Couch has a REST interface. This means that data-updates are exclusive to PUT calls.
I'm inspecting ways to implement a humble analyics counters, and came accross the features of couchdb, sofa and couchapp - which are kin'da cool, having in mind my strong JavaScript orientation.
However, most web-analytics servcies end with making count update calls using requesting some resource, usually in an IMG or SCRIPT tag.
I'd be very happy to hear what the experts have to say :)
** Editted *
I just noted that CouchDB and Sofa are shipped with a Mochiweb web-server! Maybe there's a way I could hook on that?
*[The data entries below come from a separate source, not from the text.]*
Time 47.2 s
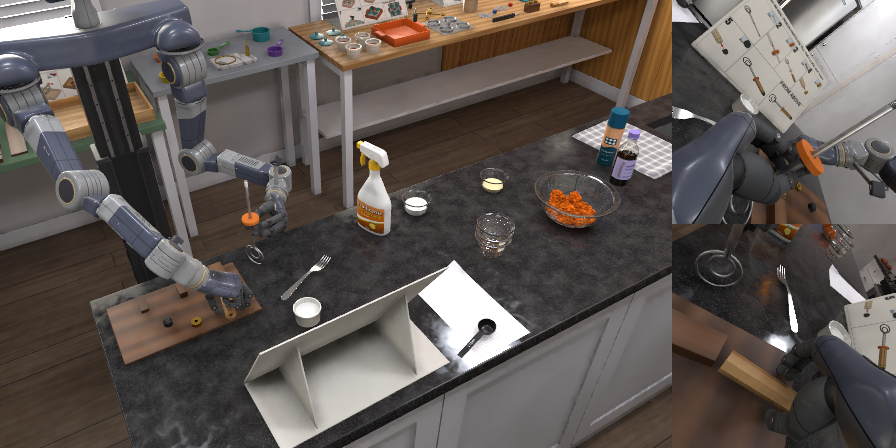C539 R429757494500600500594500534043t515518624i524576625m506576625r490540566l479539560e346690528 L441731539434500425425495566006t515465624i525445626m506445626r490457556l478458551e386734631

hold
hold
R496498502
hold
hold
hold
If you are an Erlang programmer (or you're looking for a new project to learn Erlang), then you definitely can write anything you want as a plugin/extension to CouchDB. The smallest example I know of is Die CouchDB, my proof-of-concept which adds one query that will simply stop the server.
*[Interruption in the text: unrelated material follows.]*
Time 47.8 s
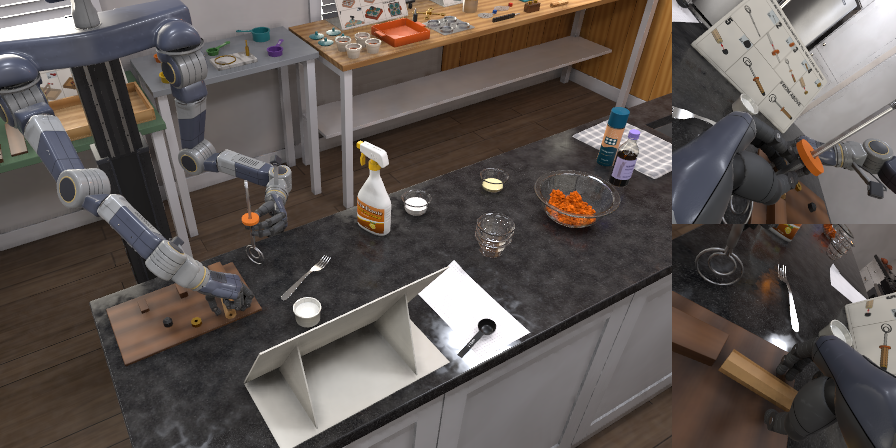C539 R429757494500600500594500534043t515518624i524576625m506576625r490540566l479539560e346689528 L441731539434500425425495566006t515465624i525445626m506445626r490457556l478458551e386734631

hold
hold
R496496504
https://github.com/iriscouch/die_couchdb
You could in principle write a plugin or fork of CouchDB to handle GET requests and do anything with them.
I am not super familiar with analytics implementations, but the point of REST and HTTP is that GET
queries have no side-effects and/or are idempotent (running 50 queries is no different from running one).
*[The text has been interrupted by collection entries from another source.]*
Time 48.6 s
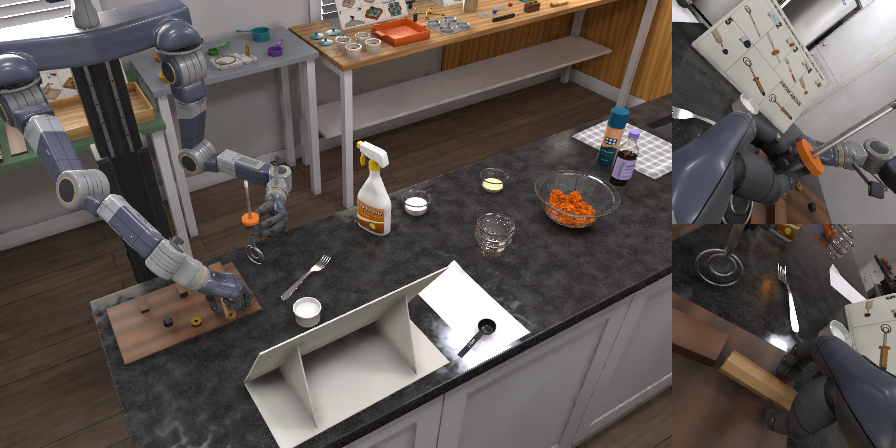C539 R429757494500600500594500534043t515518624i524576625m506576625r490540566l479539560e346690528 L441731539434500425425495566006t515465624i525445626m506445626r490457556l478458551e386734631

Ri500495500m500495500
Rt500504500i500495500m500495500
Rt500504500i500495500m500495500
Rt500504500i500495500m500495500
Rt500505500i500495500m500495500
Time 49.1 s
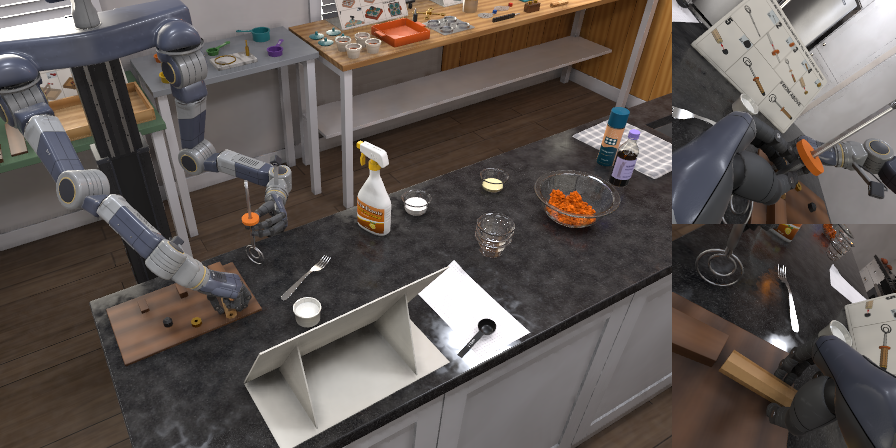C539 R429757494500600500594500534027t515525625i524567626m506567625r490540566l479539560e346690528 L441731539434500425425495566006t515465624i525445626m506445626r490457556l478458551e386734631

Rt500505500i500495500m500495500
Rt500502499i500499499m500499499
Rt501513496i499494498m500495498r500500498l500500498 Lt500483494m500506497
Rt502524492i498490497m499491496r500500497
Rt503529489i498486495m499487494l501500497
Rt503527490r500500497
The upshot is, proxies can and will cache many GET responses, in both standard and nonstandard ways. That seems incompatible with user tracking and data gathering techniques; however maybe analytics tools still think the benefits outweigh the costs.
For most people, it's probably easier to use external tools.
One trick is to GET anything from Couch, and then check the log entry from couch. You can get the couch log by querying /_log
as the admin. The log will show users' IP address, request path, and any query parameters.
For example
$ curl -X GET http://localhost:5984/?userid=abcde\&windowsize=1024x768\&color=blue
{"couchdb":"Welcome","version":"1.1.0"}
$ curl localhost:5984/_log | grep userid
[Mon, 23 May 2011 00:34:54 GMT] [info] [<0.1409.0>] 127.0.0.1 - - 'GET' /?userid=abcde&windowsize=1024x768&color=blue 200
Next you can process that log entry and re-insert into your actual analytics database yourself.
A final solution is to run a simple reverse-proxy which converts your GET requests into whatever you need. NodeJS is getting popular for tasks like that, but you can use any web platform you prefer: PHP, ASP, JSP, whatever you know already.
You simply respond to the GET request and do whatever you need on the server side, such as inserting the relavant information into your analytics db.
Good luck!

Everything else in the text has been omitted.